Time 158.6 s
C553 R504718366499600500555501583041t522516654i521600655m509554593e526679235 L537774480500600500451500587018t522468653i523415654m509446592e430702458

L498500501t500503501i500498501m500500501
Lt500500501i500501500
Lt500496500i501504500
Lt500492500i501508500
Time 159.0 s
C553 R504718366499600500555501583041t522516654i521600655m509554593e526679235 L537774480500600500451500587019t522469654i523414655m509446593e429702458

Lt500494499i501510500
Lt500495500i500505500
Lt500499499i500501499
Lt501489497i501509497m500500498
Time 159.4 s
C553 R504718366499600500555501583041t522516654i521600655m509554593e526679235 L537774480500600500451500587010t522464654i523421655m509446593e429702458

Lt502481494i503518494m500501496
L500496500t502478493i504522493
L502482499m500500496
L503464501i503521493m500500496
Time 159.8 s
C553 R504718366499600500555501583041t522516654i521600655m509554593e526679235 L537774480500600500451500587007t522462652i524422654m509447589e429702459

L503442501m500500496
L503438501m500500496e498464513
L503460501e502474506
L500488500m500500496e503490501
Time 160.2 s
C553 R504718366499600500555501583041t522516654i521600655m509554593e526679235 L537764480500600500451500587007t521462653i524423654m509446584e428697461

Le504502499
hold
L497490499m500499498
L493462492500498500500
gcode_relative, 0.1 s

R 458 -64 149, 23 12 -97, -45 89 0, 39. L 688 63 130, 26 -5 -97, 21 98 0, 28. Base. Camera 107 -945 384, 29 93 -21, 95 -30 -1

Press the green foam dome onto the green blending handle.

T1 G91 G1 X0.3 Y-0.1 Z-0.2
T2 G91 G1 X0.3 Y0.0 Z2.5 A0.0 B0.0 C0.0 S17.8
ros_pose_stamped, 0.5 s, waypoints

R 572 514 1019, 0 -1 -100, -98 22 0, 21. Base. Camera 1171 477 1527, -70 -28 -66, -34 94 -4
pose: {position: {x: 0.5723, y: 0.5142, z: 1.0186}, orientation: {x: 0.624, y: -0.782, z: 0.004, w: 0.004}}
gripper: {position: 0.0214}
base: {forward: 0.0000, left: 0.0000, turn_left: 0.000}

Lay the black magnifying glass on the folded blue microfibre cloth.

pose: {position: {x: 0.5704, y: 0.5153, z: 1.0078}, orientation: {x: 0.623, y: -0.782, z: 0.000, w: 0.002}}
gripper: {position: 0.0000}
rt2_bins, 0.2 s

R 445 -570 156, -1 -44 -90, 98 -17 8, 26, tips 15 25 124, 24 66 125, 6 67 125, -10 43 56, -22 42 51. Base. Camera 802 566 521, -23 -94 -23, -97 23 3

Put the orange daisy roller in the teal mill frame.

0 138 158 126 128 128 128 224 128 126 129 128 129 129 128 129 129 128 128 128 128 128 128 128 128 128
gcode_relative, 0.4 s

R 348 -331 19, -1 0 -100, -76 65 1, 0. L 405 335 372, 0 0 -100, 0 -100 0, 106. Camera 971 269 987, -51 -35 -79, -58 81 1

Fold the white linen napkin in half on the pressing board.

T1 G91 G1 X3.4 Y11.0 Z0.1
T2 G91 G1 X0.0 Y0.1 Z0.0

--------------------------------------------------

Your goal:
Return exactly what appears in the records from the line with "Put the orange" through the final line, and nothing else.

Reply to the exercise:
Put the orange daisy roller in the teal mill frame.

0 138 158 126 128 128 128 224 128 126 129 128 129 129 128 129 129 128 128 128 128 128 128 128 128 128
gcode_relative, 0.4 s

R 348 -331 19, -1 0 -100, -76 65 1, 0. L 405 335 372, 0 0 -100, 0 -100 0, 106. Camera 971 269 987, -51 -35 -79, -58 81 1

Fold the white linen napkin in half on the pressing board.

T1 G91 G1 X3.4 Y11.0 Z0.1
T2 G91 G1 X0.0 Y0.1 Z0.0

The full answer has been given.